Xi-Moy S X, Randall W C, Wurster R D
Department of Physiology, Loyola University Medical Center, Maywood, Illinois 60153.
J Auton Nerv Syst. 1993 Mar;42(3):201-13. doi: 10.1016/0165-1838(93)90365-2.
Nicotinic and muscarinic mediated synaptic mechanisms were investigated in isolated, canine intracardiac ganglia taken from the right atrial fat pad. Using conventional intracellular microelectrode recording techniques on 216 neurons, fast and slow synaptic potentials were evoked by single or trains of stimulation of presynaptic fibers in interganglionic nerves. By varying the stimulus intensity, single or multiple fast excitatory postsynaptic potentials (f-EPSPs) were evoked, indicating the convergence of synaptic inputs on these cells. These f-EPSPs often reached the action potential threshold, were enhanced by the acetylcholinesterase inhibitor physostigmine and were blocked by the nicotinic antagonist hexamethonium. The f-EPSPs were accompanied by a decreased input resistance and had an extrapolated reversal potential of -7.1 mV, suggesting increased conductances to more than one cation. Repetitive presynaptic stimulation evoked slow excitatory postsynaptic potentials (s-EPSPs) in 41% of the cells while slow inhibitory postsynaptic potentials (s-IPSPs) or s-IPSPs followed by s-EPSPs were evoked in 19% of the cells. All slow potentials were abolished by atropine and low Ca2+/high Mg2+ solutions and enhanced by physostigmine. Hexamethonium and adrenergic receptor antagonists had no effects on s-EPSP and s-IPSP. The M1 receptor antagonist pirenzepine reversibly blocked the s-EPSP but not the s-IPSP. On the other hand, the M2 receptor blocker 4-diphenyl-acetoxy-N-methyl piperidine methiodide (4-DAMP) had no effects on the s-EPSP. These observations suggest that s-EPSPs and s-EPSPs are mediated by distinct muscarinic receptors. The amplitude of the s-EPSP and the depolarization evoked by the muscarinic agonist, bethanechol were accompanied by increased input resistance. These responses were decreased in amplitude by membrane hyperpolarization and either reversed polarity or declined to zero amplitude at about -80 mV, suggesting the inhibition of a potassium conductance.

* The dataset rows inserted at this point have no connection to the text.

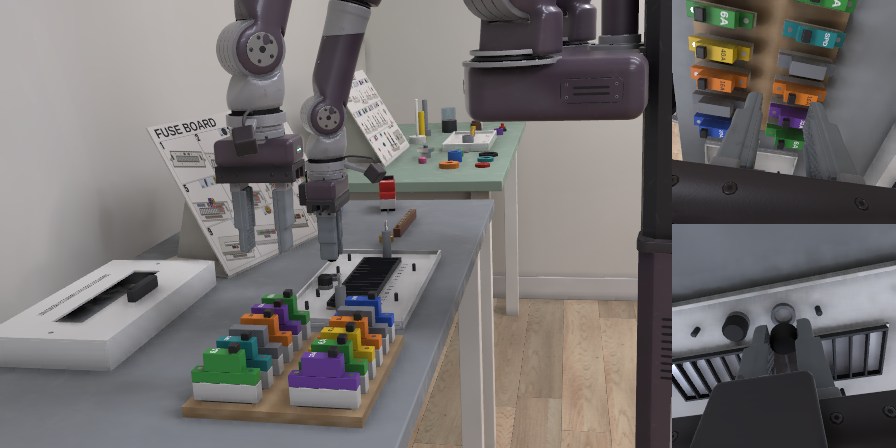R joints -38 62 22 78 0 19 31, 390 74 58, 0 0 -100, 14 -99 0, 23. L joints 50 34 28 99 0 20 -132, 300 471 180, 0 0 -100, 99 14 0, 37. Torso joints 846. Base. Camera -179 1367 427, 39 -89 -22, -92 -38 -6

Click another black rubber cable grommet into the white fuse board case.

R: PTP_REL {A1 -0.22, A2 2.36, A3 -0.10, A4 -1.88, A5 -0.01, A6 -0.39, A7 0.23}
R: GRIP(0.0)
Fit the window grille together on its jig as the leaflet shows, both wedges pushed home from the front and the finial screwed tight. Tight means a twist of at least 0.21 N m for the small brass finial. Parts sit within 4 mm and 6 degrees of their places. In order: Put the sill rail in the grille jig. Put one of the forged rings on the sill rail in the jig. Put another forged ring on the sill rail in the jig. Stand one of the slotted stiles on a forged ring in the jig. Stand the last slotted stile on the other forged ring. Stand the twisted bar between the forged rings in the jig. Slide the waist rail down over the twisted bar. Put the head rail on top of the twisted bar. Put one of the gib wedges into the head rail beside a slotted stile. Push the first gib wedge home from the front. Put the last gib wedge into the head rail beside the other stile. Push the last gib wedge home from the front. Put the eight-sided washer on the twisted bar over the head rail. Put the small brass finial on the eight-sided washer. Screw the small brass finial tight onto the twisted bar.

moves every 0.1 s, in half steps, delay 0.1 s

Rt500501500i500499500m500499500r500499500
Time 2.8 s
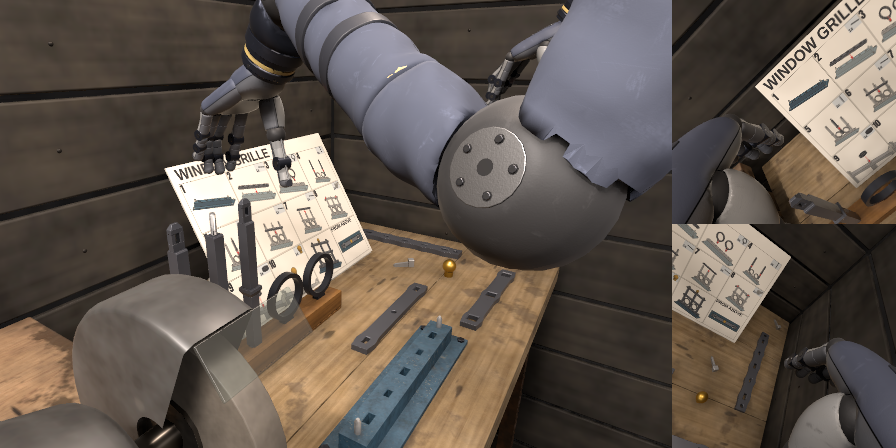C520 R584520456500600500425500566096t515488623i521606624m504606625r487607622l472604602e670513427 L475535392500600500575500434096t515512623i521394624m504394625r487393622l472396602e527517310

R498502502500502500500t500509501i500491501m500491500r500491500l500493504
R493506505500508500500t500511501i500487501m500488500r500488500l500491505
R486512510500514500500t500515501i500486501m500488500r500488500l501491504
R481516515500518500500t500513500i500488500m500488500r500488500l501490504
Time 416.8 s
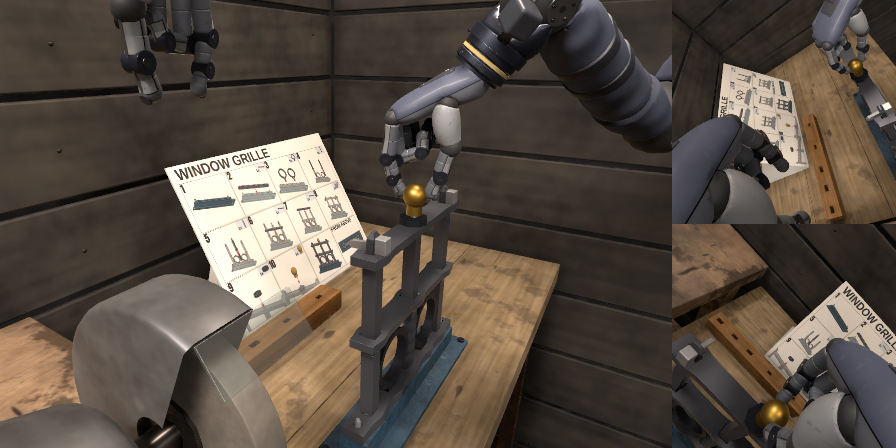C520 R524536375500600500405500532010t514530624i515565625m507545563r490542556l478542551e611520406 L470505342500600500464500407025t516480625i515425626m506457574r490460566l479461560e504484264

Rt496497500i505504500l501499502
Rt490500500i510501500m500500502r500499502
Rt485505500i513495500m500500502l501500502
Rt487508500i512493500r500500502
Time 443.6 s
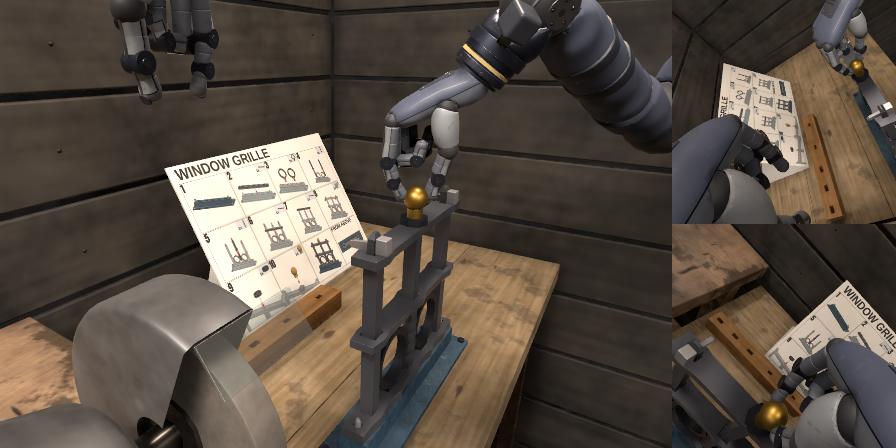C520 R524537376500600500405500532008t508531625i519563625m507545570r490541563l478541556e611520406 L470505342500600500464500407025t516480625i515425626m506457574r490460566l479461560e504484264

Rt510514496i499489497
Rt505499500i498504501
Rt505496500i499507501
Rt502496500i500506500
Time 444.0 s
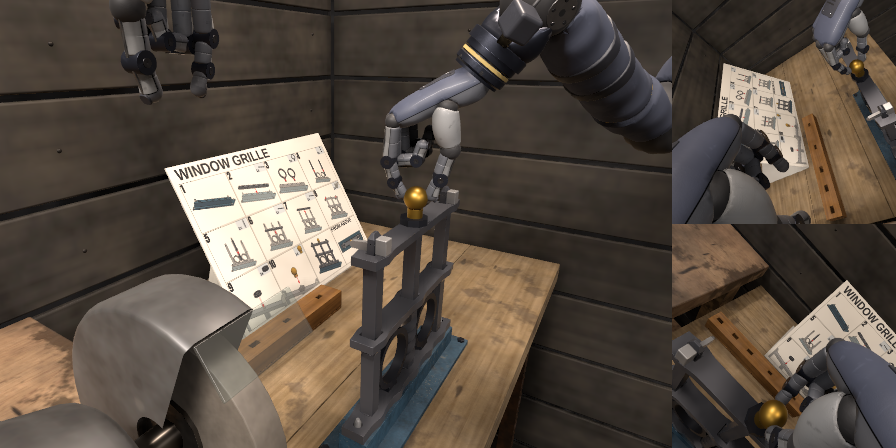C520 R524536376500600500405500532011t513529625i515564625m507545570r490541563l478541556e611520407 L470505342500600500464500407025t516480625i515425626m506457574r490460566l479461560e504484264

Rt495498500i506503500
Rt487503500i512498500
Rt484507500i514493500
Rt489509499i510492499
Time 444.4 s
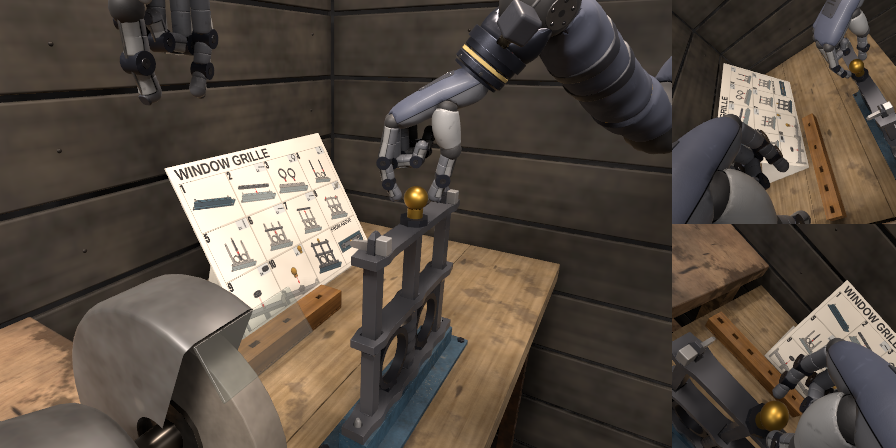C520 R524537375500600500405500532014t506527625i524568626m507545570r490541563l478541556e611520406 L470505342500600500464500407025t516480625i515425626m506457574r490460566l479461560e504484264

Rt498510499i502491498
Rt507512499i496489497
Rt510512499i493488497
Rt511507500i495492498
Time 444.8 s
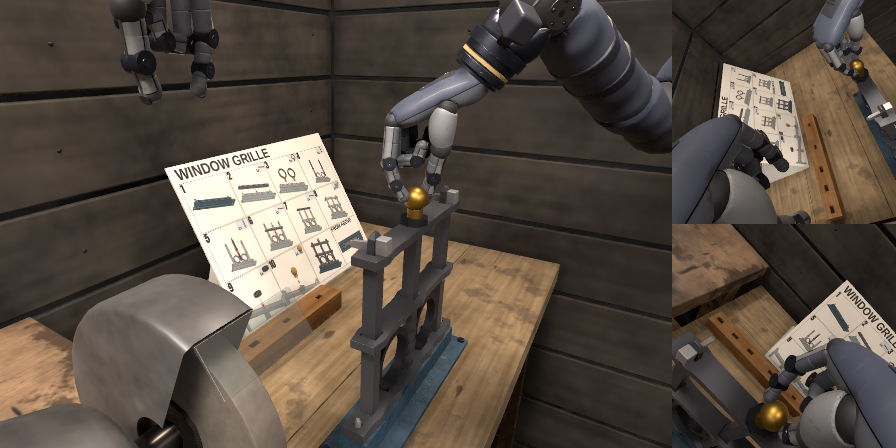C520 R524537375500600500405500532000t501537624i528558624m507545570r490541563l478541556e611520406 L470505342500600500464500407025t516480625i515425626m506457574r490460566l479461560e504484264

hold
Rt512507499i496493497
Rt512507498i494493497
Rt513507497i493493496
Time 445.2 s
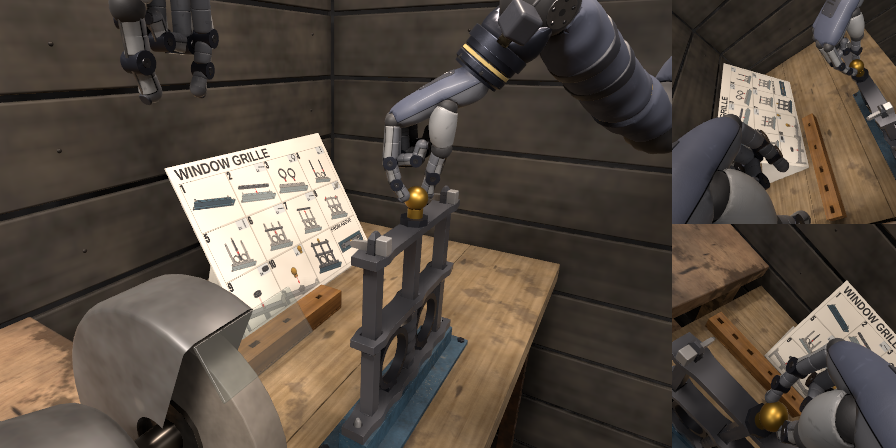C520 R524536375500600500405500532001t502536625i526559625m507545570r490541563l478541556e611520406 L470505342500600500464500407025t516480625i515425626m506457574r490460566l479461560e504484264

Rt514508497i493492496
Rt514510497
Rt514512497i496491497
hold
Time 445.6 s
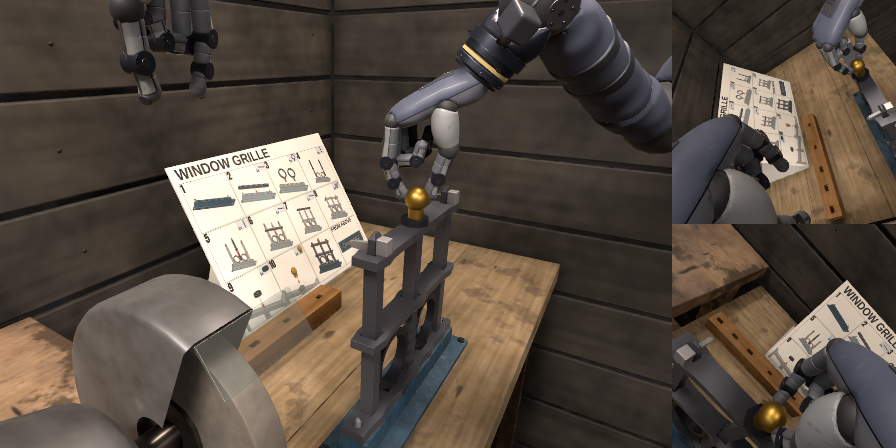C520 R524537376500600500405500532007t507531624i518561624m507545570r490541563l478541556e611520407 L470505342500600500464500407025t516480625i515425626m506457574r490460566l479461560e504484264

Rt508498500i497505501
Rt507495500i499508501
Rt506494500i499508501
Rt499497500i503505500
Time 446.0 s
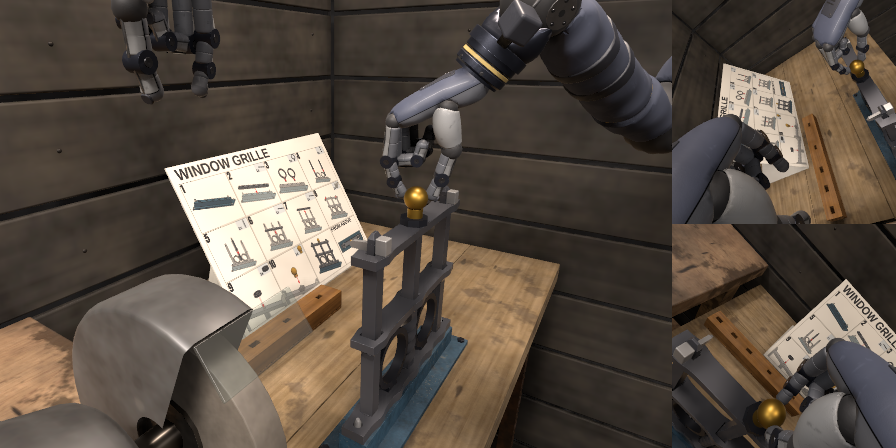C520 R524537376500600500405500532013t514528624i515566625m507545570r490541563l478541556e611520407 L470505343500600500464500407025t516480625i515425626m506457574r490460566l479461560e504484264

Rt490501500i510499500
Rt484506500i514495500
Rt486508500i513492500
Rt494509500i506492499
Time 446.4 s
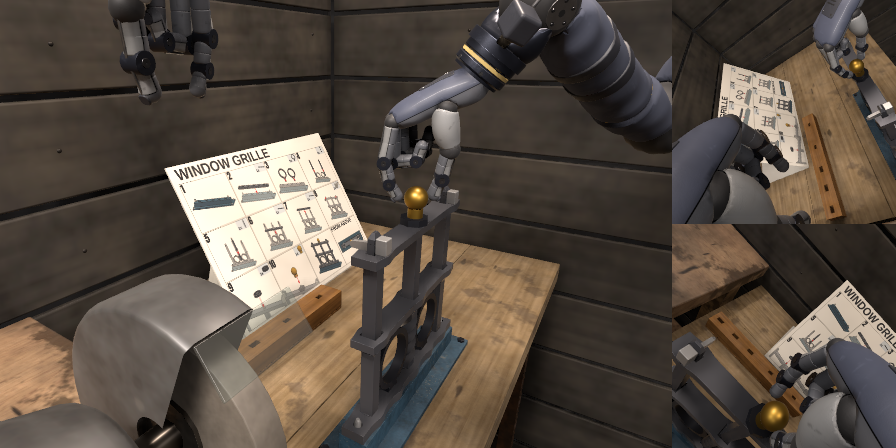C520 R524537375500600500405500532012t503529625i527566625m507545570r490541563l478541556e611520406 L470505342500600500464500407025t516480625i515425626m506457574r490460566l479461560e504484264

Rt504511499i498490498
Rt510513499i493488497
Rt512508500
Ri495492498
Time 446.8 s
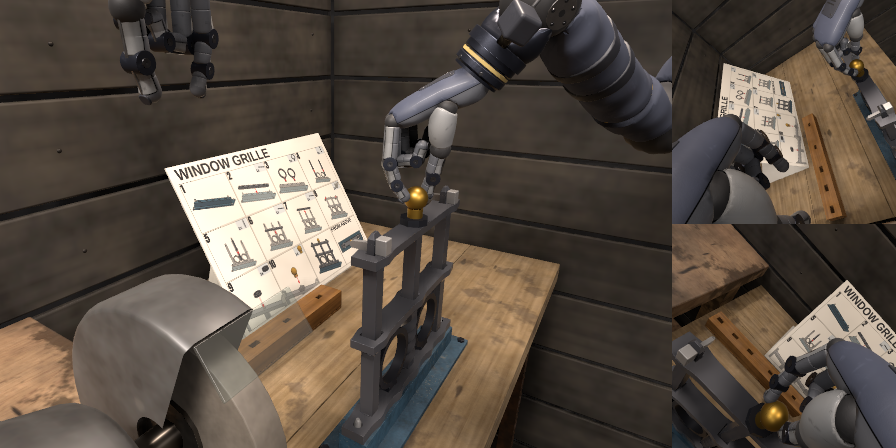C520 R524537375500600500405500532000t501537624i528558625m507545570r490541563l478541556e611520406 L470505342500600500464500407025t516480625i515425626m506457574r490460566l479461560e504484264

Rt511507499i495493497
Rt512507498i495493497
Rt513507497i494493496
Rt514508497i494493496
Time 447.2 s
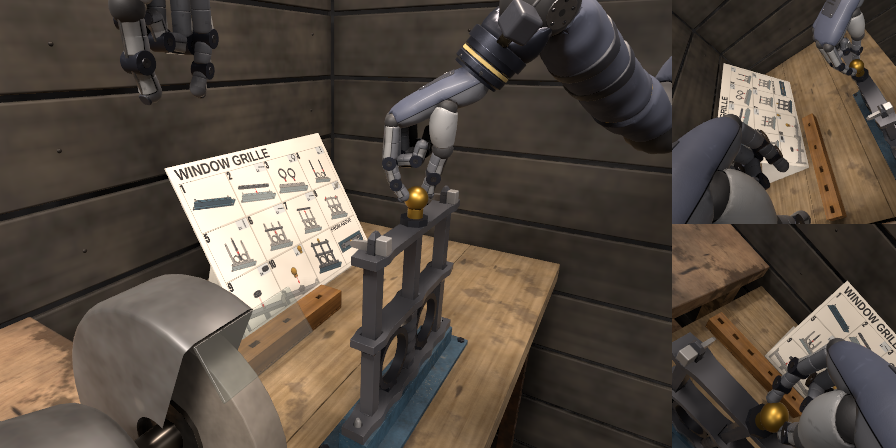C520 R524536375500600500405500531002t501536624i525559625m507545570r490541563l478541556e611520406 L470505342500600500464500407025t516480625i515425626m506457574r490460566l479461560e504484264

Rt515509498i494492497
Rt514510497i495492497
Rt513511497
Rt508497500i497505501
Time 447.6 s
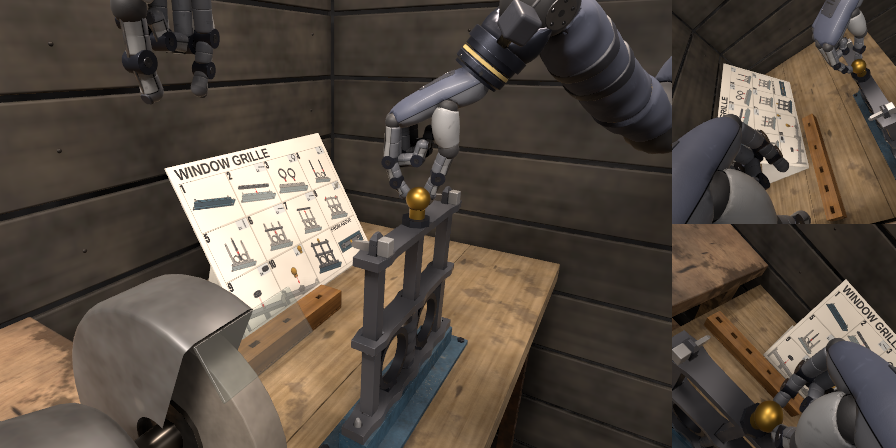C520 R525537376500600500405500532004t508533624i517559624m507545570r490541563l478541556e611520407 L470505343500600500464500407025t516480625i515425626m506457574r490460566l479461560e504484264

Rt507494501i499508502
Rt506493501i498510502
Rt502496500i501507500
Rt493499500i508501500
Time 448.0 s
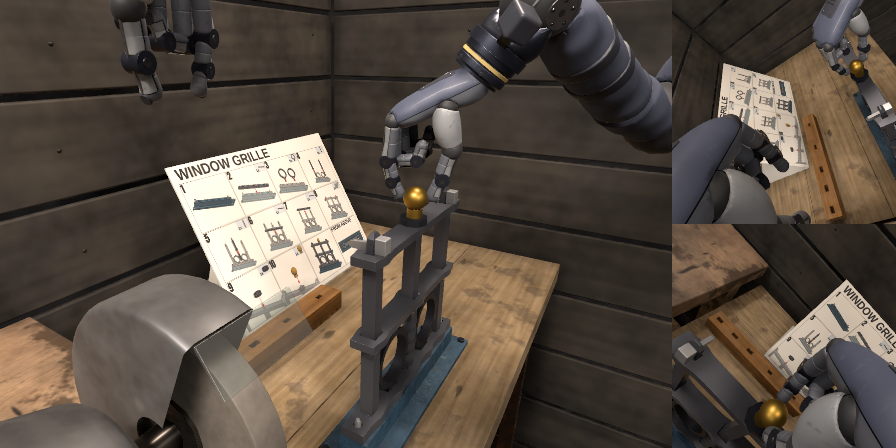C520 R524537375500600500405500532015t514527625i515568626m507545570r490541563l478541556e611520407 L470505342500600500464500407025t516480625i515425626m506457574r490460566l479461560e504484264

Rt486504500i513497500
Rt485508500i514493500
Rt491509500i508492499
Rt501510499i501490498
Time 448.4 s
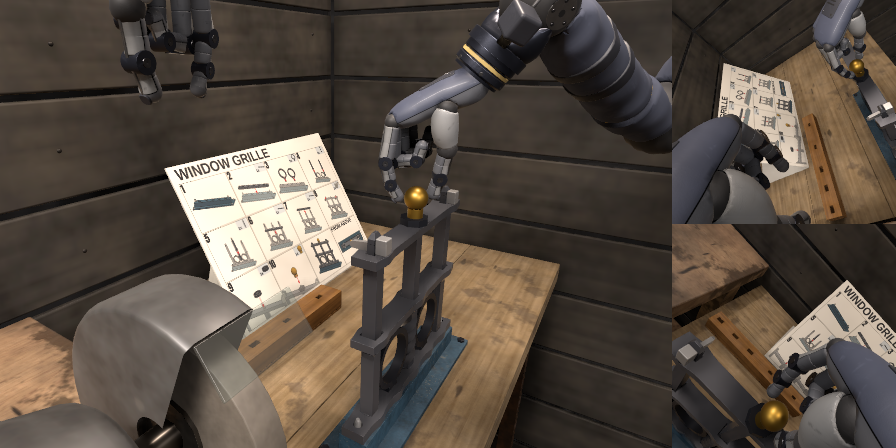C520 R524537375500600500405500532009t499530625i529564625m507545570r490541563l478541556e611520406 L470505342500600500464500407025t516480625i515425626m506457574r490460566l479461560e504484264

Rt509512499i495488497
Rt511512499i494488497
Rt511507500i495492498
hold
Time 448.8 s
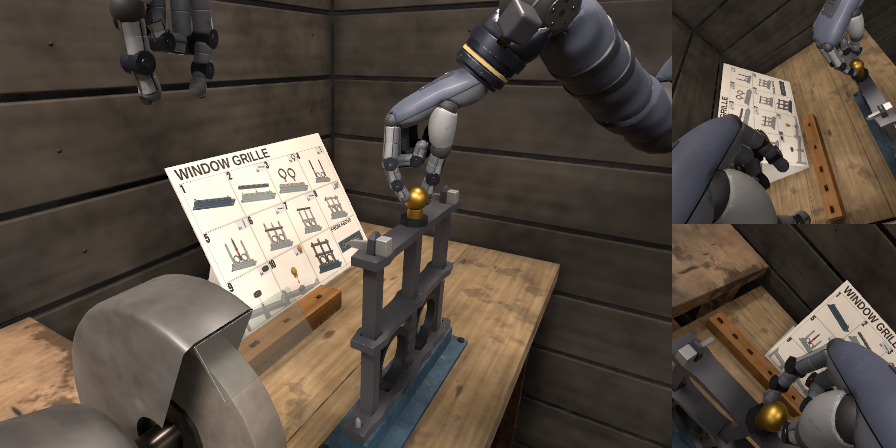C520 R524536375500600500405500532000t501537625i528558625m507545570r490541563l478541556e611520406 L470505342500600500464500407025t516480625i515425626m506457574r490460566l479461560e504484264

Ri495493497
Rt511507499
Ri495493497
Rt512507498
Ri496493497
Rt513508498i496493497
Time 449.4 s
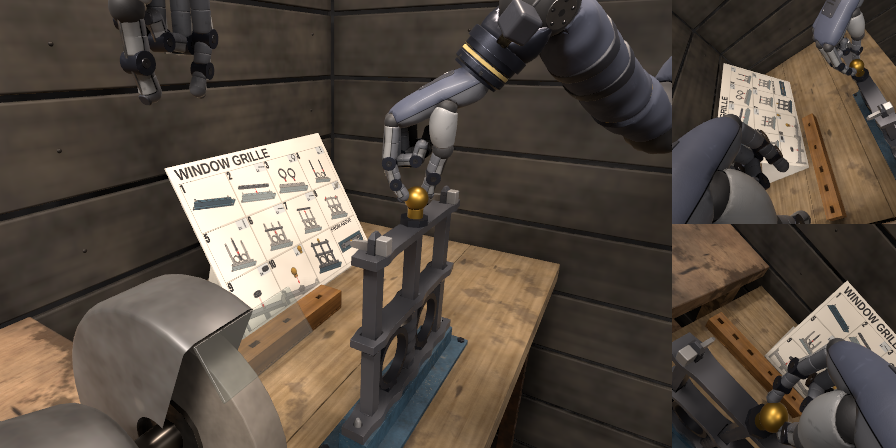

在取自右心房脂肪垫的离体犬心内神经节中,对烟碱能和毒蕈碱能介导的突触机制进行了研究。运用传统的细胞内微电极记录技术,对216个神经元进行记录,通过对神经节间神经中突触前纤维进行单次或串刺激,诱发快速和慢速突触电位。通过改变刺激强度,诱发了单个或多个快速兴奋性突触后电位(f-EPSP),表明这些细胞上存在突触输入的汇聚。这些f-EPSP常达到动作电位阈值,被乙酰胆碱酯酶抑制剂毒扁豆碱增强,并被烟碱拮抗剂六甲铵阻断。f-EPSP伴随着输入电阻降低,其外推反转电位为-7.1 mV,提示对一种以上阳离子的电导增加。重复突触前刺激在41%的细胞中诱发了慢速兴奋性突触后电位(s-EPSP),而在19%的细胞中诱发了慢速抑制性突触后电位(s-IPSP)或继之以s-EPSP的s-IPSP。所有慢速电位均被阿托品和低钙/高镁溶液消除,并被毒扁豆碱增强。六甲铵和肾上腺素能受体拮抗剂对s-EPSP和s-IPSP无影响。M1受体拮抗剂哌仑西平可逆性阻断s-EPSP,但不阻断s-IPSP。另一方面,M2受体阻滞剂4-二苯基乙酰氧基-N-甲基哌啶甲基碘化物(4-DAMP)对s-EPSP无影响。这些观察结果表明,s-EPSP和s-EPSP由不同的毒蕈碱受体介导。s-EPSP的幅度以及毒蕈碱激动剂氨甲酰甲胆碱诱发的去极化伴随着输入电阻增加。这些反应的幅度因膜超极化而降低,要么极性反转,要么在约-80 mV时幅度降至零,提示钾电导受到抑制。